Örneğin, uluslararası lojistik ağı. Uluslararası lojistik ve üretim hatlarının COVID-19 salgınının etkisi ile sarsılması sonucunda bir sene boyunca rahat bir nefes alan çevre ve dolayısıyla Dünya aslında bize bu ulaşım araçlarının emisyonlarının ne kadar sorunlu olduğunu gösterdi. Fakat bu duruma çözüm olarak milyarlarca insanın gıdaya ve benzeri insani tüketim maddelerine ulaşımını zorlaştırmak hatta imkansız kılmak gösterilmemeli – fakat bu emisyonların iklim değişikliği felaketini körüklediği de aşikar. Dolayısıyla bu aşamada alışılmışın dışında çözüm önerileri düşünmekten başka bir çare kalmıyor, zira ne bu sistemler tamamen bırakılabilir ne de bu şekilde devam etmelerine göz yumulabilir.
İşte bu noktaya geleceğin enerji kaynakları olan yeşil enerji ve bu alanda gerçekleştirilen Ar & Ge çalışmaları devreye giriyor.
Hızla Önemi Artan Yeşil Enerji Kaynakları
Fosil yakıtların yakılarak enerji elde edilmesine alternatif olarak ortaya çıkan yeşil enerji kaynaklarının günümüz itibariyle en önemlileri arasında hidroelektrik santralleri, rüzgar enerjisi ile çalışan rüzgar bataryaları ve artık bireysel olarak konutlar ve işyerlerine de kolaylıkla inşa edilebilen güneş panelleri bulunuyor.

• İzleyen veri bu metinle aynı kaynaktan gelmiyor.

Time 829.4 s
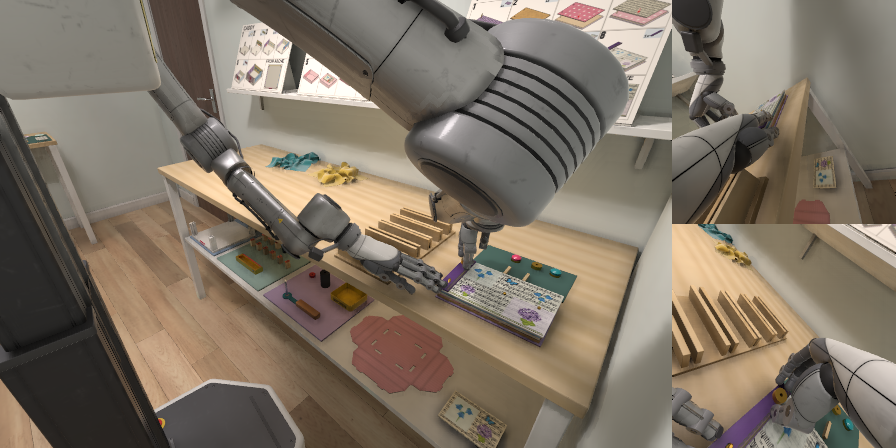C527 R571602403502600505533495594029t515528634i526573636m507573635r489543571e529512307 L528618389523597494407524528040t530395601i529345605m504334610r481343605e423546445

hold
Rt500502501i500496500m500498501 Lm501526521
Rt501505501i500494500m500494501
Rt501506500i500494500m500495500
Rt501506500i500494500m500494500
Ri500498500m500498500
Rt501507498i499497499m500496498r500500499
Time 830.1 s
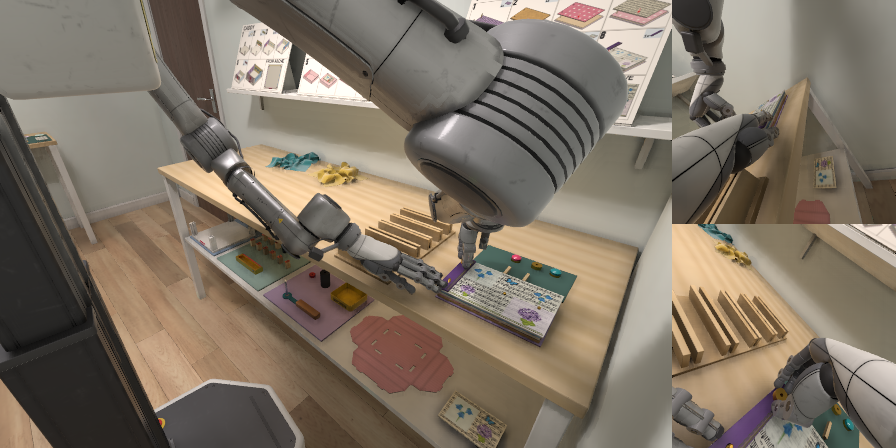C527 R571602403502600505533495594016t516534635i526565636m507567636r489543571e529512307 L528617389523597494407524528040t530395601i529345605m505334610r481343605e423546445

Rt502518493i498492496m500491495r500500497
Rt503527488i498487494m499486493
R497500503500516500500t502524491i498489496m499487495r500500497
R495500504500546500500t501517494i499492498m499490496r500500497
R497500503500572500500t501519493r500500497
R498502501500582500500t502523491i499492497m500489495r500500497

Fakat yeni enerji kaynaklarına dair yürütülen Ar & Ge çalışmaları kapsamında bazı eski yeşil enerji kaynaklarının da tahmin edilenden daha fazla zarara yol açtığı tespit edilmiş durumda – örneğin bir zamanların gözde enerji kaynakları arasında olan hidroelektrik santrallerin çevreye ve bölgedeki topluluklara ciddi zarar verdiği artık kabul edilen bir gerçek. İçilebilir su sorununun da giderek artacağı göz önüne alındığında insanlığın bu enerji kaynağını tıpkı fosil yakıtlar gibi emin adımlara geride bırakacağını tahmin etmek pek de zor değil.

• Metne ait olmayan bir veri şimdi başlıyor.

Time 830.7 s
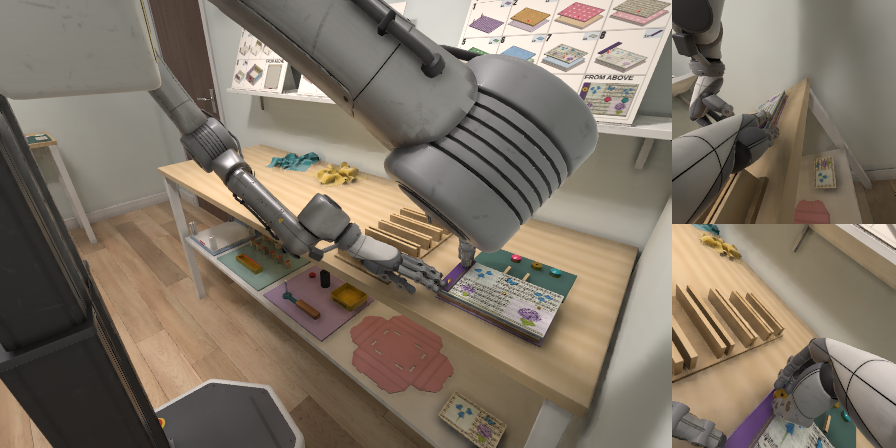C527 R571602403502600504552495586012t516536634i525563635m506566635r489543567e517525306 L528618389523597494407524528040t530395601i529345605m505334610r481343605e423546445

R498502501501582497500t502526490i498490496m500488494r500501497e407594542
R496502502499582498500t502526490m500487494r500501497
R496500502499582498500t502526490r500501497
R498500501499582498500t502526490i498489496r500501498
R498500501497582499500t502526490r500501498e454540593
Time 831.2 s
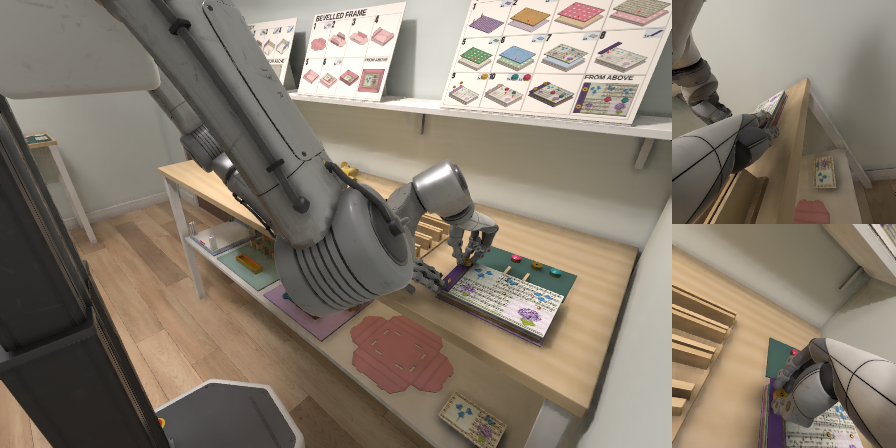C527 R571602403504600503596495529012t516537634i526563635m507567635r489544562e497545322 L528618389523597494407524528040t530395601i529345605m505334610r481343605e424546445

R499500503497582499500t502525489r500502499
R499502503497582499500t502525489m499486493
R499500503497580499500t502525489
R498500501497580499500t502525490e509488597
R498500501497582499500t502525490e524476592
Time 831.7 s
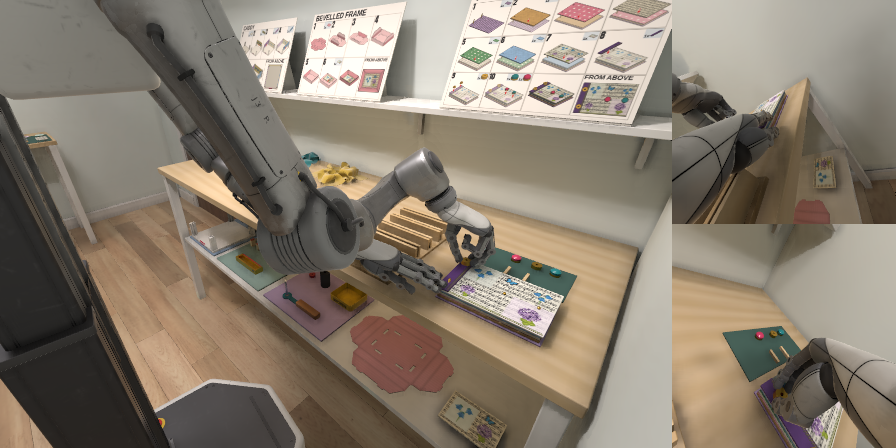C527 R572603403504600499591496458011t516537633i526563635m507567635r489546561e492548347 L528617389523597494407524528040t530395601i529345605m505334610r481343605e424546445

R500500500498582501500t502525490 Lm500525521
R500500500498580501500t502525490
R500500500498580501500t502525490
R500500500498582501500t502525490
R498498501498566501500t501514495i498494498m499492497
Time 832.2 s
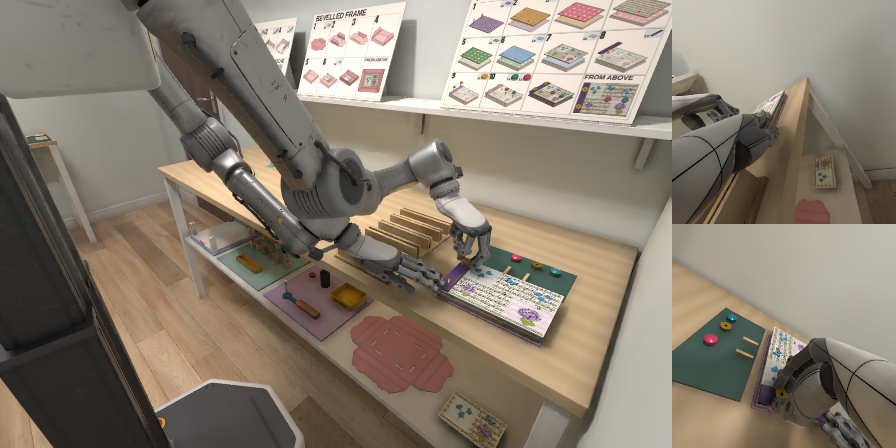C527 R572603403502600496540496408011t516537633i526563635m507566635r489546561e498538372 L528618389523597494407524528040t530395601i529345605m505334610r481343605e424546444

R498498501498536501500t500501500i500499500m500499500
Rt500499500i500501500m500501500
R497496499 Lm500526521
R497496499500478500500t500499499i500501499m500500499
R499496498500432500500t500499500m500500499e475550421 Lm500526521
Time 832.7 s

Günümüzde yaygın olan enerji üretim ve tüketim alışkanlıklarının bu boyutta tahribata yol açmasının anlaşılmasıyla beraber bu alanda yürüttükleri çalışmalara hız katan bilim insanları, her gün farklı enerji üretim metotlarına dair gelişmeler paylaşmaya devam ediyor. Bu metotlar arasında hem tüketim alışkanlıklarımızın ve hayatın doğallaşan seyrinin sonucu ortaya çıkan atıkların değerlendirilmesi gibi yöntemler bulunması hem de ileri derecede teknolojik ve detaylı çalışmalar gerektiren kaynaklara yönelimin olması sektörün önemine ve çeşitliliğine dikkat çekmektedir.
Değişen ve Gelişen Enerji Kaynakları
İnsanlığın nüfusu ve enerji gereksinimleri artmaya devam ederken yeni ve etkili yeşil enerji formüllerinin de benimsenmeye başlanması, bu gelişmelerin sürdürülebilir olmasının en önemli unsurları arasında yer alıyor.

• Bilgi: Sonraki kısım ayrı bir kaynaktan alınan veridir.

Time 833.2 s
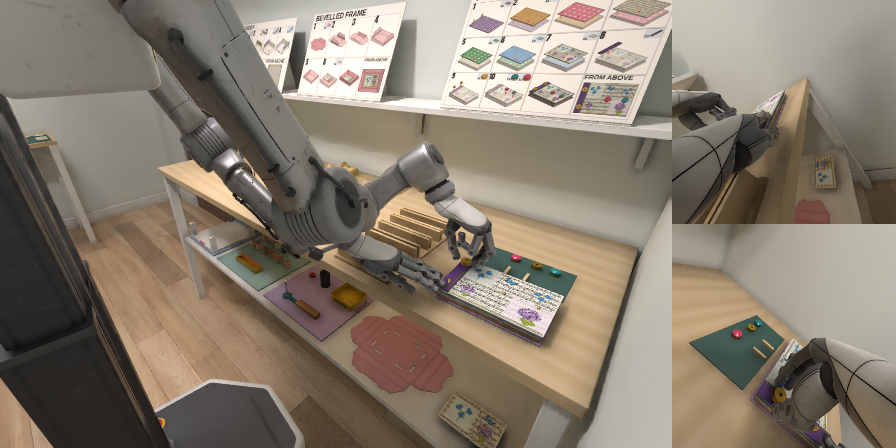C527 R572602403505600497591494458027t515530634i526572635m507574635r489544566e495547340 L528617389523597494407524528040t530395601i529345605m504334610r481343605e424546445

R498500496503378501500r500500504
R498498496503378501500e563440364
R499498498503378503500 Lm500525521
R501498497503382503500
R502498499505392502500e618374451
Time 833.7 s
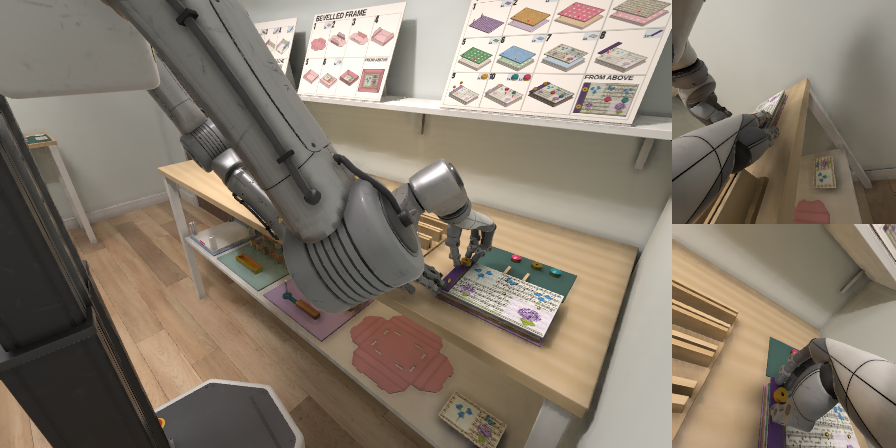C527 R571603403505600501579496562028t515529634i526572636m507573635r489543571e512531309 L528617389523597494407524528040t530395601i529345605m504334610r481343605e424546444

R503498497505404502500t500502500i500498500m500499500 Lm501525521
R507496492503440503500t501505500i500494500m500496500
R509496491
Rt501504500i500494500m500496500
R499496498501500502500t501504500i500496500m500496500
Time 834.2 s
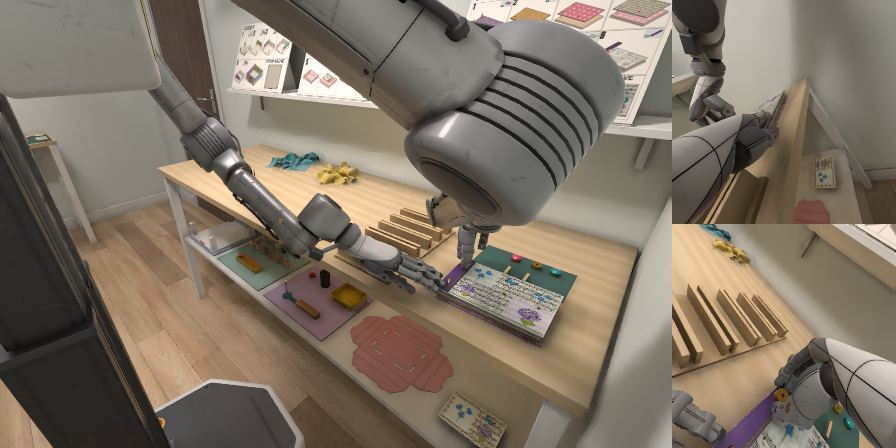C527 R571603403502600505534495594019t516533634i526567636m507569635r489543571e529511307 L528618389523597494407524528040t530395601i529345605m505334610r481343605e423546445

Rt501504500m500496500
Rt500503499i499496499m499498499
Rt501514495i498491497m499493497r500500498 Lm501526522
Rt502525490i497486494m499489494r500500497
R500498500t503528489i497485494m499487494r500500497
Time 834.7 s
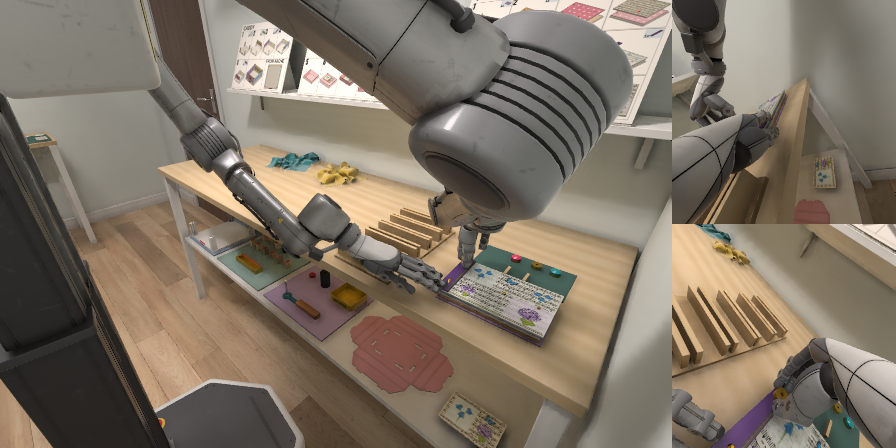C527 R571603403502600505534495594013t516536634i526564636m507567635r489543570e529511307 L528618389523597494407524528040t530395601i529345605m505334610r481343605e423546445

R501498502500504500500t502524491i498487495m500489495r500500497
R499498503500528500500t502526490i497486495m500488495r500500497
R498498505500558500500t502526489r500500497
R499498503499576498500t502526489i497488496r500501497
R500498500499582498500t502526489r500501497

Her gün, Güneş ışınlarını uzayda ve dünyada yol alırken çıkardıkları radyasyon enerjisini hapsederek uzay araçları ve bu araçlar sayesinde dünyaya sürdürülebilir enerji kaynağı yaratmaya dair çalışmalardan okyanuslarda ve denizlerde oldukça yüksek oranda bulunan alglerden enerji üretmeye kadar onlarca yeni enerji kaynağı geliştirilmeye çalışılıyor. Var olan yeşil enerji kaynaklarının geliştirilmesi ve daha az maliyetle daha fazla verimlilik sağlamaları için yürütülen çalışmalar da cabası – örneğin güneş enerjisi panellerine dair teknolojilerin geliştirilmesi için harcanan miktarların onlarca milyar dolar olduğu belirtiliyor.
Yani Dünya, yeni ve yeşil enerji kaynaklarını keşfetmek ve bu kaynakları mümkün olduğu kadar verimli kullanabilmek için önemli adımlar atmaya devam ediyor. Her ne kadar tüm bu araştırmaların hemen hepsi farklı kaynaklara ve yöntemlere odaklansa da, hepsinin ortak bir noktası da var: Karbondioksit emisyonunu sıfıra veya günümüzde var olan seviyenin çok altına indirmeleri.